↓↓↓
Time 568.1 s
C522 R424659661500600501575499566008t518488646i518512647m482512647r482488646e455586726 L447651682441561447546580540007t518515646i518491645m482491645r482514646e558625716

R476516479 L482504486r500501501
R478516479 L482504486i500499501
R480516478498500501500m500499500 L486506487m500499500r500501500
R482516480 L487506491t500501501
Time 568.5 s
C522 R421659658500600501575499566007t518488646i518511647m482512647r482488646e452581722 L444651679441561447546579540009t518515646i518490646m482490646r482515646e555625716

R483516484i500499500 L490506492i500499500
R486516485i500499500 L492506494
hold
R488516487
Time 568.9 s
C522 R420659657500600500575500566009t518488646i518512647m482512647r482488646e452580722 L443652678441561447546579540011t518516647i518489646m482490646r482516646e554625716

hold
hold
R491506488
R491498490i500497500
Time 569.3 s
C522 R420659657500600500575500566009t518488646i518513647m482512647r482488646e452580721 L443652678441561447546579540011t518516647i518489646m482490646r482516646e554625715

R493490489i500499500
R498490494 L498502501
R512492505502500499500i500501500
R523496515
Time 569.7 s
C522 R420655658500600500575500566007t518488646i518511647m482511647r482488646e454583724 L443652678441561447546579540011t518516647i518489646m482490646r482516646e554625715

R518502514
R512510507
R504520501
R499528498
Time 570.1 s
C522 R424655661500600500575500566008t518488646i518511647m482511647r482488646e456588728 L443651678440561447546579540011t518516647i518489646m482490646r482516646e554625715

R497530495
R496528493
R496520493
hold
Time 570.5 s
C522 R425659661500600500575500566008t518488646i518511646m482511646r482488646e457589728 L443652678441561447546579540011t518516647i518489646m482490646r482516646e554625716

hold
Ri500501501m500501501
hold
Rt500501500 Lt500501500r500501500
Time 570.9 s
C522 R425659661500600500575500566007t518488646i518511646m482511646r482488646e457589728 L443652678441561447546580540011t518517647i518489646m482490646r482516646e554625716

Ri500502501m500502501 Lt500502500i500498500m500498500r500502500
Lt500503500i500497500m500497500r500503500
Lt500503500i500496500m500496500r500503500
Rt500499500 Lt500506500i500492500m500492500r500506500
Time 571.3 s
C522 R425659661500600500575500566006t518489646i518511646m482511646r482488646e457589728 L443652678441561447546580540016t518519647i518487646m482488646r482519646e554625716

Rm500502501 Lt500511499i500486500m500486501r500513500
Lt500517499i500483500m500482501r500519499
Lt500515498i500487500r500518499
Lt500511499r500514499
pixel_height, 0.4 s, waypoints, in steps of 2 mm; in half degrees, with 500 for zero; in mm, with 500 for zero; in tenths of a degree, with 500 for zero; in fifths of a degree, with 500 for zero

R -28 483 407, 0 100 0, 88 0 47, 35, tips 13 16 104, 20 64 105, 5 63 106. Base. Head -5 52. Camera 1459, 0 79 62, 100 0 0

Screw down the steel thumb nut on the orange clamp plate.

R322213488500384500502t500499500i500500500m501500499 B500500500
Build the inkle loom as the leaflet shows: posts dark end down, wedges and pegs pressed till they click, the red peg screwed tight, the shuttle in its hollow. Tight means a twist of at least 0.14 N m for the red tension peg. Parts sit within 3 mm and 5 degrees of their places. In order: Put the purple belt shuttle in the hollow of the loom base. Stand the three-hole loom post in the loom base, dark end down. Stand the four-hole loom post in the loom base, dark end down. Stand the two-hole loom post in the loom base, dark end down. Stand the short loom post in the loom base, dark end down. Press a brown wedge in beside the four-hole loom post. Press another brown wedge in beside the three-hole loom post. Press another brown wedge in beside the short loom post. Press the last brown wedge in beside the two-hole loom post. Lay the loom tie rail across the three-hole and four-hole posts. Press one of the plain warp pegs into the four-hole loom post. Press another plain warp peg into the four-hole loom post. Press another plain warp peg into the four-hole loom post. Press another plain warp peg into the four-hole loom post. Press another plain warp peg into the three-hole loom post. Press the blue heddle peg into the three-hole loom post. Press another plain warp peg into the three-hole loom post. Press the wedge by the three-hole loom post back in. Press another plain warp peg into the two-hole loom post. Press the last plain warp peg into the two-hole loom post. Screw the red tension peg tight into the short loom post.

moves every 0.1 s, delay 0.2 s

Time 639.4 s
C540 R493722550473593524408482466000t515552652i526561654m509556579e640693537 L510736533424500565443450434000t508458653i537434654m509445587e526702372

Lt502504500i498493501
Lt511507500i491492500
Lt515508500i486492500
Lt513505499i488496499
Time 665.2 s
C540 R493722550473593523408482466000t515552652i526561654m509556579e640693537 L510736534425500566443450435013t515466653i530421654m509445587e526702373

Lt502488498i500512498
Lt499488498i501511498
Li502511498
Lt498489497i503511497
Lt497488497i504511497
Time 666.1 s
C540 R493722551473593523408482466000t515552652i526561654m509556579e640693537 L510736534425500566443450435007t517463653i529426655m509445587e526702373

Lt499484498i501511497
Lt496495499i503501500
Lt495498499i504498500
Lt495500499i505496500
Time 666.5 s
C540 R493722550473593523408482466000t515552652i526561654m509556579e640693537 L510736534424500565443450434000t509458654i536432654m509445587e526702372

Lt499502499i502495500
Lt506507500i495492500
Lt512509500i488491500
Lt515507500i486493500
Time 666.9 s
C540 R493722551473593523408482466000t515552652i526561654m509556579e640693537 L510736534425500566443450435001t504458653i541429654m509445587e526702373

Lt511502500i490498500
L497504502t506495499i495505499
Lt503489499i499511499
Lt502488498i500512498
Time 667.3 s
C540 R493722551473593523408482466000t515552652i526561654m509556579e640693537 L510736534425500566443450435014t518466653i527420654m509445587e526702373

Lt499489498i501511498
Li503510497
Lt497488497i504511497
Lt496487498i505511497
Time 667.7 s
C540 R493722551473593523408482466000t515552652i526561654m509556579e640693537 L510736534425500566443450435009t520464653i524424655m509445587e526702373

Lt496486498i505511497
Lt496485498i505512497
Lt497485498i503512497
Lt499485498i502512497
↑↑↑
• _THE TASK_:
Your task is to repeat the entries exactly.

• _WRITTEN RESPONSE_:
Time 568.1 s
C522 R424659661500600501575499566008t518488646i518512647m482512647r482488646e455586726 L447651682441561447546580540007t518515646i518491645m482491645r482514646e558625716

R476516479 L482504486r500501501
R478516479 L482504486i500499501
R480516478498500501500m500499500 L486506487m500499500r500501500
R482516480 L487506491t500501501
Time 568.5 s
C522 R421659658500600501575499566007t518488646i518511647m482512647r482488646e452581722 L444651679441561447546579540009t518515646i518490646m482490646r482515646e555625716

R483516484i500499500 L490506492i500499500
R486516485i500499500 L492506494
hold
R488516487
Time 568.9 s
C522 R420659657500600500575500566009t518488646i518512647m482512647r482488646e452580722 L443652678441561447546579540011t518516647i518489646m482490646r482516646e554625716

hold
hold
R491506488
R491498490i500497500
Time 569.3 s
C522 R420659657500600500575500566009t518488646i518513647m482512647r482488646e452580721 L443652678441561447546579540011t518516647i518489646m482490646r482516646e554625715

R493490489i500499500
R498490494 L498502501
R512492505502500499500i500501500
R523496515
Time 569.7 s
C522 R420655658500600500575500566007t518488646i518511647m482511647r482488646e454583724 L443652678441561447546579540011t518516647i518489646m482490646r482516646e554625715

R518502514
R512510507
R504520501
R499528498
Time 570.1 s
C522 R424655661500600500575500566008t518488646i518511647m482511647r482488646e456588728 L443651678440561447546579540011t518516647i518489646m482490646r482516646e554625715

R497530495
R496528493
R496520493
hold
Time 570.5 s
C522 R425659661500600500575500566008t518488646i518511646m482511646r482488646e457589728 L443652678441561447546579540011t518516647i518489646m482490646r482516646e554625716

hold
Ri500501501m500501501
hold
Rt500501500 Lt500501500r500501500
Time 570.9 s
C522 R425659661500600500575500566007t518488646i518511646m482511646r482488646e457589728 L443652678441561447546580540011t518517647i518489646m482490646r482516646e554625716

Ri500502501m500502501 Lt500502500i500498500m500498500r500502500
Lt500503500i500497500m500497500r500503500
Lt500503500i500496500m500496500r500503500
Rt500499500 Lt500506500i500492500m500492500r500506500
Time 571.3 s
C522 R425659661500600500575500566006t518489646i518511646m482511646r482488646e457589728 L443652678441561447546580540016t518519647i518487646m482488646r482519646e554625716

Rm500502501 Lt500511499i500486500m500486501r500513500
Lt500517499i500483500m500482501r500519499
Lt500515498i500487500r500518499
Lt500511499r500514499
pixel_height, 0.4 s, waypoints, in steps of 2 mm; in half degrees, with 500 for zero; in mm, with 500 for zero; in tenths of a degree, with 500 for zero; in fifths of a degree, with 500 for zero

R -28 483 407, 0 100 0, 88 0 47, 35, tips 13 16 104, 20 64 105, 5 63 106. Base. Head -5 52. Camera 1459, 0 79 62, 100 0 0

Screw down the steel thumb nut on the orange clamp plate.

R322213488500384500502t500499500i500500500m501500499 B500500500
Build the inkle loom as the leaflet shows: posts dark end down, wedges and pegs pressed till they click, the red peg screwed tight, the shuttle in its hollow. Tight means a twist of at least 0.14 N m for the red tension peg. Parts sit within 3 mm and 5 degrees of their places. In order: Put the purple belt shuttle in the hollow of the loom base. Stand the three-hole loom post in the loom base, dark end down. Stand the four-hole loom post in the loom base, dark end down. Stand the two-hole loom post in the loom base, dark end down. Stand the short loom post in the loom base, dark end down. Press a brown wedge in beside the four-hole loom post. Press another brown wedge in beside the three-hole loom post. Press another brown wedge in beside the short loom post. Press the last brown wedge in beside the two-hole loom post. Lay the loom tie rail across the three-hole and four-hole posts. Press one of the plain warp pegs into the four-hole loom post. Press another plain warp peg into the four-hole loom post. Press another plain warp peg into the four-hole loom post. Press another plain warp peg into the four-hole loom post. Press another plain warp peg into the three-hole loom post. Press the blue heddle peg into the three-hole loom post. Press another plain warp peg into the three-hole loom post. Press the wedge by the three-hole loom post back in. Press another plain warp peg into the two-hole loom post. Press the last plain warp peg into the two-hole loom post. Screw the red tension peg tight into the short loom post.

moves every 0.1 s, delay 0.2 s

Time 639.4 s
C540 R493722550473593524408482466000t515552652i526561654m509556579e640693537 L510736533424500565443450434000t508458653i537434654m509445587e526702372

Lt502504500i498493501
Lt511507500i491492500
Lt515508500i486492500
Lt513505499i488496499
Time 665.2 s
C540 R493722550473593523408482466000t515552652i526561654m509556579e640693537 L510736534425500566443450435013t515466653i530421654m509445587e526702373

Lt502488498i500512498
Lt499488498i501511498
Li502511498
Lt498489497i503511497
Lt497488497i504511497
Time 666.1 s
C540 R493722551473593523408482466000t515552652i526561654m509556579e640693537 L510736534425500566443450435007t517463653i529426655m509445587e526702373

Lt499484498i501511497
Lt496495499i503501500
Lt495498499i504498500
Lt495500499i505496500
Time 666.5 s
C540 R493722550473593523408482466000t515552652i526561654m509556579e640693537 L510736534424500565443450434000t509458654i536432654m509445587e526702372

Lt499502499i502495500
Lt506507500i495492500
Lt512509500i488491500
Lt515507500i486493500
Time 666.9 s
C540 R493722551473593523408482466000t515552652i526561654m509556579e640693537 L510736534425500566443450435001t504458653i541429654m509445587e526702373

Lt511502500i490498500
L497504502t506495499i495505499
Lt503489499i499511499
Lt502488498i500512498
Time 667.3 s
C540 R493722551473593523408482466000t515552652i526561654m509556579e640693537 L510736534425500566443450435014t518466653i527420654m509445587e526702373

Lt499489498i501511498
Li503510497
Lt497488497i504511497
Lt496487498i505511497
Time 667.7 s
C540 R493722551473593523408482466000t515552652i526561654m509556579e640693537 L510736534425500566443450435009t520464653i524424655m509445587e526702373

Lt496486498i505511497
Lt496485498i505512497
Lt497485498i503512497
Lt499485498i502512497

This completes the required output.